Todo está enrarecido: cobra cuerpo la posibilidad de que Vox haga un Manuel Valls, por eso de salvar la capital catalana y España del independentismo, y aporte su granito de arena para hacer alcalde a Jaume Collboni con el apoyo de los comunes. La apuesta es arriesgada y no le arriendo la ganancia al PSC en las elecciones generales si su candidato para la alcaldía sale investido con el apoyo de la ultraderecha. ¿Cuántos votos podría perder con esa osada operación, bien porque vayan a otras opciones o simplemente porque se queden en casa? Que la izquierda tiene un punto ciclotímico entre la euforia y la depresión: lo que para unos podría ser una alegre excitación en Barcelona, para otros puede resultar un momento de indignación. Sin echar en saco roto la ingenua oferta del PP de apoyar al socialista siempre que se comprometa a no incluir en su gobierno municipal a los comunes. Después de todo, si los chicos de Santiago Abascal son capaces de respaldar a socialistas y comunes, por qué no van a poder pactar después con el PP de Alberto Núñez Feijóo.
Una solución: la resignación, lejos de aquella máxima de “una sola solución, la revolución” del PSU francés, cuando Alain Krivine y Michel Rocard saltaban de barricada en barricada en las calles insurrectas de París de 1968. Ocurrencias no faltarán en las semanas que quedan hasta el 23J, incluida esa especie de serie de Netflix de seis debates que Pedro Sánchez se sacó de la chistera para acentuar la imagen de bipartidismo, aunque realmente sea de bibloquismo izquierda/derecha.
En cualquier caso, resulta difícil imaginar ahora cualquier tipo de pacto real para gobernar Barcelona. Aunque cábalas se pueden hacer de todo tipo. De primero de leninismo es aquello de que una formación política sólida requiere un solo líder y, a ser posible, duradero. Al disidente se le extirpa o se le fulmina sin contemplaciones porque no caben varios gallos en un mismo gallinero. Ahora todo resulta más complejo incluso dentro de cada sigla. Sin ir más lejos, por más que no se sepa a ciencia cierta qué ideología la sustenta, Sumar, más que una acumulación ilimitada de taifas y sumandos parece un tropel de siglas que se amontonan. La verdad es que rememora aquello que se decía del trotskismo: un trotskista es un partido; dos, un partido y una corriente; tres, un partido, una corriente y una escisión. Vamos, un desbarajuste.

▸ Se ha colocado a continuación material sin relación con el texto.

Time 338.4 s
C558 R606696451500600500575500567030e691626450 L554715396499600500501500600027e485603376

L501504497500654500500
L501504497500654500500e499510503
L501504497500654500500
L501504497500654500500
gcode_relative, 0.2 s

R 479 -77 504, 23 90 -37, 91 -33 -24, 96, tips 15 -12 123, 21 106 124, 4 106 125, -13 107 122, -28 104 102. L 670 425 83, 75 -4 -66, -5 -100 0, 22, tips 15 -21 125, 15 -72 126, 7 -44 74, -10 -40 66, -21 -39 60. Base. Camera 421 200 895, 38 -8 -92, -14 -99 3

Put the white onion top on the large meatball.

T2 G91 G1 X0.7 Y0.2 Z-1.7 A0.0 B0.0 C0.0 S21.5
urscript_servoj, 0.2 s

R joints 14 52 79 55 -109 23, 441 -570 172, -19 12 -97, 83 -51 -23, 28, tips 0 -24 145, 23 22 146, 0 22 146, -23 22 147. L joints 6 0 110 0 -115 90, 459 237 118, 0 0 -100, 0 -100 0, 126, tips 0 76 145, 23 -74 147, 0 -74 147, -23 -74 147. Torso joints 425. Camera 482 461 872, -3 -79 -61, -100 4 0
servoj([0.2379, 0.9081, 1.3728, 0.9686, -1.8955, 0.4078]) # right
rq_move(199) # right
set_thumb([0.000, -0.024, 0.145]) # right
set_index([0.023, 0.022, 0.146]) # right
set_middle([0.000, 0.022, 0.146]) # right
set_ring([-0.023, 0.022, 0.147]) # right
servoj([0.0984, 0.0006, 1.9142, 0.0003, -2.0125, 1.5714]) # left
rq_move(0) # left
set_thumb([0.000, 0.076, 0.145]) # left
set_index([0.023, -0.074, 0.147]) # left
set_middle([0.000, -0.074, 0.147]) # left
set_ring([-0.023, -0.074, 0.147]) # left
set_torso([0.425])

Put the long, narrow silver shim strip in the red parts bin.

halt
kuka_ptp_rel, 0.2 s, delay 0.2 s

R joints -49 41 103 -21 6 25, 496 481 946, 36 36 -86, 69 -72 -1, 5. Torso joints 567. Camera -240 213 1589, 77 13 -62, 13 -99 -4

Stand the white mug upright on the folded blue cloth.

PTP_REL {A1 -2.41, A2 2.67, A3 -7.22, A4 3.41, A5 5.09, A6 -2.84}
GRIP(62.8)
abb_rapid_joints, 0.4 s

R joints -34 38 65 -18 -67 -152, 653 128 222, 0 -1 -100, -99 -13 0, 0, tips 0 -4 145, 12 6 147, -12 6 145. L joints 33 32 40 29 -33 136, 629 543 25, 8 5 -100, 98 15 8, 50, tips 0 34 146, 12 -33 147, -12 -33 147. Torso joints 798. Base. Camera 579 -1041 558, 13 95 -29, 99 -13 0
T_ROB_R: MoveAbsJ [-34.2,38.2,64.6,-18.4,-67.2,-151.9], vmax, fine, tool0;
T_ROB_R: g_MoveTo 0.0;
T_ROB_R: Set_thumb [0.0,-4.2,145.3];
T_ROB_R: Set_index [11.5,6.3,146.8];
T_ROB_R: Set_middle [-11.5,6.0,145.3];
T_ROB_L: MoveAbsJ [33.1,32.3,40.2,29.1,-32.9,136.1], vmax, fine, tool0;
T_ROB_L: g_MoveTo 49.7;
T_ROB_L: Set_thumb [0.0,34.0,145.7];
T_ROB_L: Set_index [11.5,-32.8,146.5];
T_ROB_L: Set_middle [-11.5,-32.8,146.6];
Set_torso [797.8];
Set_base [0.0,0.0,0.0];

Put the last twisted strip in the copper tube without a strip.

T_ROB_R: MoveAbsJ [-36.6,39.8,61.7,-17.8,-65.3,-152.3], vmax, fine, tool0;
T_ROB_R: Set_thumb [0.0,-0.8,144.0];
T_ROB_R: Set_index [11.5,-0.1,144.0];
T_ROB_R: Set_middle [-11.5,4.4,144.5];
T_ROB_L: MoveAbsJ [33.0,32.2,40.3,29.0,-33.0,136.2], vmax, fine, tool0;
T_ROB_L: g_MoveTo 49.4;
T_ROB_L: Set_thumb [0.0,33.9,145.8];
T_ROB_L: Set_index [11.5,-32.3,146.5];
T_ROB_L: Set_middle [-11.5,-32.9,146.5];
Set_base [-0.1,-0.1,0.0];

Mientras tanto, lo fundamental en la izquierda es la composición de las listas electorales que ya ha producido no pocos quebraderos de cabeza en el PSOE, donde se ha impuesto el dedazo de Pedro Sánchez en modo sanchismo leninismo. Poco queda de aquello de asaltar los cielos, ahora se trata de ocupar los sillones de los escaños parlamentarios en una especie de sálvese quien pueda y en medio de un silencio evocador de aquella lapidaria frase de Alfonso Guerra de “el que se mueva, no sale en la foto”. La ideología parece importar poco e impera el simplismo populista. Al final, se resumirá todo en aquello que ironizaban por lo bajinis los soviéticos con sentido del humor clandestino: el capitalismo es la explotación del hombre por el hombre y el socialismo todo lo contrario.